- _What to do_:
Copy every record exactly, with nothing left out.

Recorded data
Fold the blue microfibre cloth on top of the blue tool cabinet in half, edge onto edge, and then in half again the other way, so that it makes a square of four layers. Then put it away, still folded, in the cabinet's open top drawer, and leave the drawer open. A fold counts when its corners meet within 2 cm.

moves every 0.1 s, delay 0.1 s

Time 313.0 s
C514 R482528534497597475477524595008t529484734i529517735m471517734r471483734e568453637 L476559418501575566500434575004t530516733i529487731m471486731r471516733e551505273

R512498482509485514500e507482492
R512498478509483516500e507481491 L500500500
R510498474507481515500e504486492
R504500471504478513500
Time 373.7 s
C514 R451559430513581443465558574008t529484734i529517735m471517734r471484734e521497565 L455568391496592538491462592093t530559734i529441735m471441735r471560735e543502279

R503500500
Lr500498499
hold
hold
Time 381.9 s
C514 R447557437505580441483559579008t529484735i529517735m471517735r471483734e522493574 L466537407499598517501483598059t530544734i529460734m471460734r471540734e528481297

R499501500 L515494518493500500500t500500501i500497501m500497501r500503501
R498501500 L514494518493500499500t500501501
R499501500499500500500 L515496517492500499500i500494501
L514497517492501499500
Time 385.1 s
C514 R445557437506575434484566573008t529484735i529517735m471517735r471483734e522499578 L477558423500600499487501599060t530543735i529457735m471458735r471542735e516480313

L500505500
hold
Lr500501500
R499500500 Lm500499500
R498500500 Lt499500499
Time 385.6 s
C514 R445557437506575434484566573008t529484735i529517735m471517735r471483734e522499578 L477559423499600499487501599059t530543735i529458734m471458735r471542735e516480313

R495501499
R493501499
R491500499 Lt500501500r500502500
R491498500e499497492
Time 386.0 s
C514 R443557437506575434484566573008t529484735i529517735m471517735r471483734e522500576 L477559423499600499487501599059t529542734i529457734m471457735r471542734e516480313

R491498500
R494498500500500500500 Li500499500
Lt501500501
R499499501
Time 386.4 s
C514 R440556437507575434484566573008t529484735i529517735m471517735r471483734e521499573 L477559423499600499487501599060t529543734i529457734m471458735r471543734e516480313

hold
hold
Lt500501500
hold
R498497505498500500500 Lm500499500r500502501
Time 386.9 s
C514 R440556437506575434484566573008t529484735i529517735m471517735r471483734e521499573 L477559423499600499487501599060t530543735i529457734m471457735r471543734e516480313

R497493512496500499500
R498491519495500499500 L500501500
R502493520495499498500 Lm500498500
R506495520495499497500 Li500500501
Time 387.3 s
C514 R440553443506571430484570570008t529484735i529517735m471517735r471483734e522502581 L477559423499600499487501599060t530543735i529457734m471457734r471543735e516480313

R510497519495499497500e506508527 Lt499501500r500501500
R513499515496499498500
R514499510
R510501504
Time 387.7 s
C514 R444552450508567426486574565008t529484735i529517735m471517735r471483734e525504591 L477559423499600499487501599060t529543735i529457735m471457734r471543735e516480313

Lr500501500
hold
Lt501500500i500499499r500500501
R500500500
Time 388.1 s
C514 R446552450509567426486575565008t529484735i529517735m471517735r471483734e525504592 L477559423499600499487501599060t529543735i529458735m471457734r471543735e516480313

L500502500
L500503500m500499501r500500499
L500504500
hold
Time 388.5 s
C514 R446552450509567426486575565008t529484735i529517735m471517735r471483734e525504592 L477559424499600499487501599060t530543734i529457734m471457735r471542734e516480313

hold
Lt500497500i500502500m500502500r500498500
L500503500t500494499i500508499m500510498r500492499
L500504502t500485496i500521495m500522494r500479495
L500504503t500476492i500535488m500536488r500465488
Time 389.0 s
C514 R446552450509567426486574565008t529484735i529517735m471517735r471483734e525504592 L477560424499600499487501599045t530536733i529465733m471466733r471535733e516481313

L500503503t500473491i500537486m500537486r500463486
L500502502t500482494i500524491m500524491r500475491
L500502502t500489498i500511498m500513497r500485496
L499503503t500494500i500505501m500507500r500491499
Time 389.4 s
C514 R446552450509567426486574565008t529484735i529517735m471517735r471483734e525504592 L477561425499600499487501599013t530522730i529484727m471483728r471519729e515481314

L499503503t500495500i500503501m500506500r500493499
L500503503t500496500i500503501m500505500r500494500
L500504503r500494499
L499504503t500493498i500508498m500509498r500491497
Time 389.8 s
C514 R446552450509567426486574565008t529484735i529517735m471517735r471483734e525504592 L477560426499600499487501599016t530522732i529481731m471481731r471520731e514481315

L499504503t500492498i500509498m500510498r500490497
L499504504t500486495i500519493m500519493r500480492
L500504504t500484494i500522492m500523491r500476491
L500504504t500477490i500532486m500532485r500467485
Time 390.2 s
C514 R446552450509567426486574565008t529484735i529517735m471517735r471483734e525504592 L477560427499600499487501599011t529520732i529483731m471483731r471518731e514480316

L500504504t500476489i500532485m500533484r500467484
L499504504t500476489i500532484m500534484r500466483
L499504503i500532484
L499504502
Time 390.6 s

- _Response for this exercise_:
Fold the blue microfibre cloth on top of the blue tool cabinet in half, edge onto edge, and then in half again the other way, so that it makes a square of four layers. Then put it away, still folded, in the cabinet's open top drawer, and leave the drawer open. A fold counts when its corners meet within 2 cm.

moves every 0.1 s, delay 0.1 s

Time 313.0 s
C514 R482528534497597475477524595008t529484734i529517735m471517734r471483734e568453637 L476559418501575566500434575004t530516733i529487731m471486731r471516733e551505273

R512498482509485514500e507482492
R512498478509483516500e507481491 L500500500
R510498474507481515500e504486492
R504500471504478513500
Time 373.7 s
C514 R451559430513581443465558574008t529484734i529517735m471517734r471484734e521497565 L455568391496592538491462592093t530559734i529441735m471441735r471560735e543502279

R503500500
Lr500498499
hold
hold
Time 381.9 s
C514 R447557437505580441483559579008t529484735i529517735m471517735r471483734e522493574 L466537407499598517501483598059t530544734i529460734m471460734r471540734e528481297

R499501500 L515494518493500500500t500500501i500497501m500497501r500503501
R498501500 L514494518493500499500t500501501
R499501500499500500500 L515496517492500499500i500494501
L514497517492501499500
Time 385.1 s
C514 R445557437506575434484566573008t529484735i529517735m471517735r471483734e522499578 L477558423500600499487501599060t530543735i529457735m471458735r471542735e516480313

L500505500
hold
Lr500501500
R499500500 Lm500499500
R498500500 Lt499500499
Time 385.6 s
C514 R445557437506575434484566573008t529484735i529517735m471517735r471483734e522499578 L477559423499600499487501599059t530543735i529458734m471458735r471542735e516480313

R495501499
R493501499
R491500499 Lt500501500r500502500
R491498500e499497492
Time 386.0 s
C514 R443557437506575434484566573008t529484735i529517735m471517735r471483734e522500576 L477559423499600499487501599059t529542734i529457734m471457735r471542734e516480313

R491498500
R494498500500500500500 Li500499500
Lt501500501
R499499501
Time 386.4 s
C514 R440556437507575434484566573008t529484735i529517735m471517735r471483734e521499573 L477559423499600499487501599060t529543734i529457734m471458735r471543734e516480313

hold
hold
Lt500501500
hold
R498497505498500500500 Lm500499500r500502501
Time 386.9 s
C514 R440556437506575434484566573008t529484735i529517735m471517735r471483734e521499573 L477559423499600499487501599060t530543735i529457734m471457735r471543734e516480313

R497493512496500499500
R498491519495500499500 L500501500
R502493520495499498500 Lm500498500
R506495520495499497500 Li500500501
Time 387.3 s
C514 R440553443506571430484570570008t529484735i529517735m471517735r471483734e522502581 L477559423499600499487501599060t530543735i529457734m471457734r471543735e516480313

R510497519495499497500e506508527 Lt499501500r500501500
R513499515496499498500
R514499510
R510501504
Time 387.7 s
C514 R444552450508567426486574565008t529484735i529517735m471517735r471483734e525504591 L477559423499600499487501599060t529543735i529457735m471457734r471543735e516480313

Lr500501500
hold
Lt501500500i500499499r500500501
R500500500
Time 388.1 s
C514 R446552450509567426486575565008t529484735i529517735m471517735r471483734e525504592 L477559423499600499487501599060t529543735i529458735m471457734r471543735e516480313

L500502500
L500503500m500499501r500500499
L500504500
hold
Time 388.5 s
C514 R446552450509567426486575565008t529484735i529517735m471517735r471483734e525504592 L477559424499600499487501599060t530543734i529457734m471457735r471542734e516480313

hold
Lt500497500i500502500m500502500r500498500
L500503500t500494499i500508499m500510498r500492499
L500504502t500485496i500521495m500522494r500479495
L500504503t500476492i500535488m500536488r500465488
Time 389.0 s
C514 R446552450509567426486574565008t529484735i529517735m471517735r471483734e525504592 L477560424499600499487501599045t530536733i529465733m471466733r471535733e516481313

L500503503t500473491i500537486m500537486r500463486
L500502502t500482494i500524491m500524491r500475491
L500502502t500489498i500511498m500513497r500485496
L499503503t500494500i500505501m500507500r500491499
Time 389.4 s
C514 R446552450509567426486574565008t529484735i529517735m471517735r471483734e525504592 L477561425499600499487501599013t530522730i529484727m471483728r471519729e515481314

L499503503t500495500i500503501m500506500r500493499
L500503503t500496500i500503501m500505500r500494500
L500504503r500494499
L499504503t500493498i500508498m500509498r500491497
Time 389.8 s
C514 R446552450509567426486574565008t529484735i529517735m471517735r471483734e525504592 L477560426499600499487501599016t530522732i529481731m471481731r471520731e514481315

L499504503t500492498i500509498m500510498r500490497
L499504504t500486495i500519493m500519493r500480492
L500504504t500484494i500522492m500523491r500476491
L500504504t500477490i500532486m500532485r500467485
Time 390.2 s
C514 R446552450509567426486574565008t529484735i529517735m471517735r471483734e525504592 L477560427499600499487501599011t529520732i529483731m471483731r471518731e514480316

L500504504t500476489i500532485m500533484r500467484
L499504504t500476489i500532484m500534484r500466483
L499504503i500532484
L499504502
Time 390.6 s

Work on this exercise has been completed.